= Suite Sudarmoricaine =

Breton song

Suite Sud-Armoricaine is a bawdy Breton song in Breton, popularized by Alan Stivell in the 1970s. It is the only song in Breton ever to make the number one chart spot on French radio Europe 1. The lyrics are from the Pardon Speied (the Pardon of the village of Spézet) date from 1950s and they are in the public domain because the author is unknown.
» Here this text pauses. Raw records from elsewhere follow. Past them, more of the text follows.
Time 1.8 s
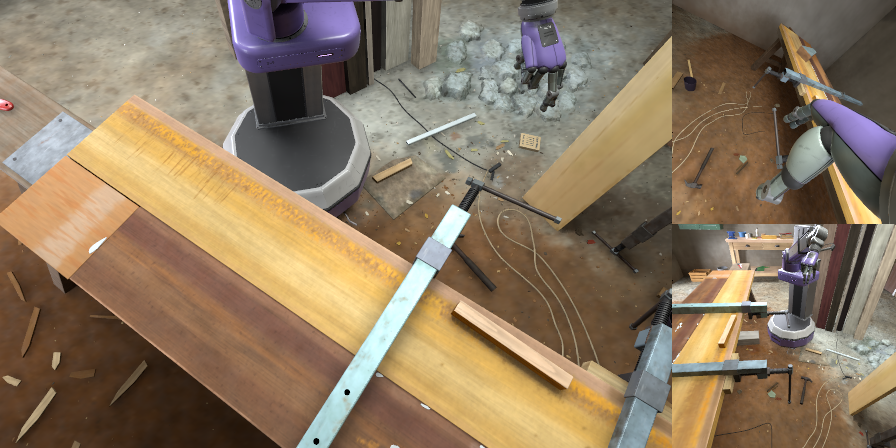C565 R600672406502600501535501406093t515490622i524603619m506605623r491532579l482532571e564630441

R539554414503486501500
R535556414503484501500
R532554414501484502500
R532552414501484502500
The song is originally a traditional Breton musical air.

==Lyrics ==

- Breton
E pardon Speied e oan bet

Ur plac'h yaouank am eus kavet

'Barzh ar park vras hon eus kousket

Ur verol bras am eus paket

D'an ospital on bet kaset

War an daol vras on bet lakaet

Ha ma lost bras 'zo bet troc'het

Dre ar prenestr eo bet kaset

Ur meil ki-bleiz 'zo tremenet

Ha ma lost bras e-neus debret

Ha ma lost bras e-neus debret

Hag ar c'hi-bleiz a zo marvet

- English
At the pardon of Spezet, I went

A young girl, I found

In a large field, we slept

The great pox, I caught

At the hospital, I was sent

On a large table, I was placed

And my big cock was cut

Through the window, it was thrown

A huge wolf-dog rose

And my big cock, he ate

And my big cock, he ate

And dog-wolf is dead

== Recordings ==

- Alan Stivell: albums À l'Olympia (1972), Again (1993 with Shane MacGowan), Back to Breizh (2000 in French).
- An Triskell as Suite Pourlette (album Musiques Celtiques, 1973).
- Polish band Shannon (2000).
- Franco-Slovak band Roc'hann (album Skladby z nášho, 2008).
- Nolwenn Leroy (album Bretonne, 2010).
- Beltaine (album Tríú, 2010).
- Les Stentors (album Voyage en France, 2012).
- Julien Jaffrès (album Rock'n Celtic Guitar, 2012).